Preparata Franco P
Computer Science Department, Brown University, 115 Waterman Street, Providence, RI 02912-1910, USA.
IEEE/ACM Trans Comput Biol Bioinform. 2004 Jan-Mar;1(1):46-52. doi: 10.1109/TCBB.2004.12.
All published approaches to DNA sequencing by hybridization (SBH) consist of the biochemical acquisition of the spectrum of a target sequence (the set of its subsequences conforming to a given probing pattern) followed by the algorithmic reconstruction of the sequence from its spectrum. In the "standard" or "uniform" approach, the probing pattern is a string of length L and the length of reliably reconstructible sequences is known to be mlen = O(2(L)). For a fixed microarray area, higher sequencing performance can be achieved by inserting nonprobing gaps ("wild-cards") in the probing pattern.
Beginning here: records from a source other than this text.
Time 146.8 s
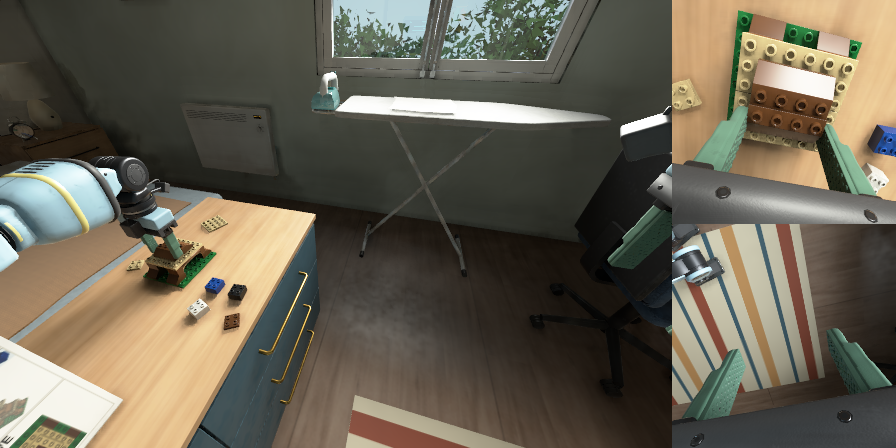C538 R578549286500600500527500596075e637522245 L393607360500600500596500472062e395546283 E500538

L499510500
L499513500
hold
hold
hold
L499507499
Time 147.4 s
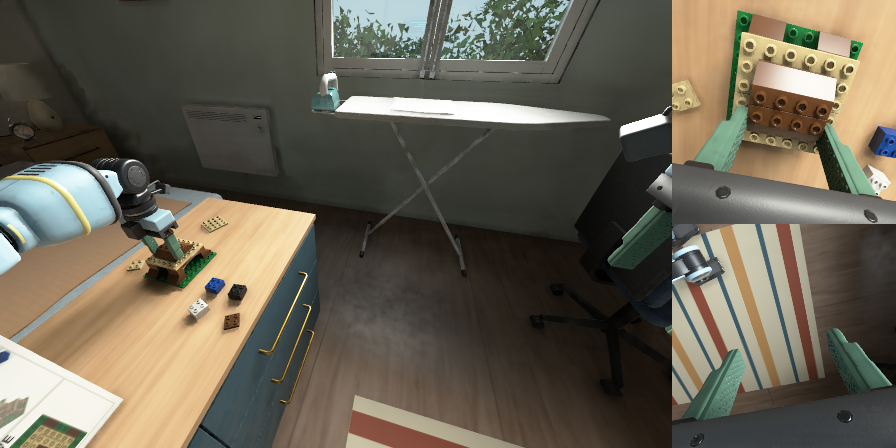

The reconstruction, however, must cope with the emergence of fooling probes due to the gaps and algorithmic failure occurs when the spectrum becomes too densely populated, although we can achieve mcomp = 0(4(L)). Despite the combinatorial success of gapped probing, all current approaches are based on a biochemically unrealistic spectrum-acquisition model (digital-spectrum). The reality of hybridization is much more complex. Departing from the conventional model, in this paper, we propose an alternative, called the analog-spectrum model, which more closely reflects the biochemical process. This novel modeling reestablishes probe length as the performance-governing factor, adopting "semidegenerate bases" as suitable emulators of currently inadequate universal bases. One important conclusion is that accurate biochemical measurements are pivotal to the success of SBH. The theoretical proposal presented in this paper should be a convincing stimulus for the needed biotechnological work.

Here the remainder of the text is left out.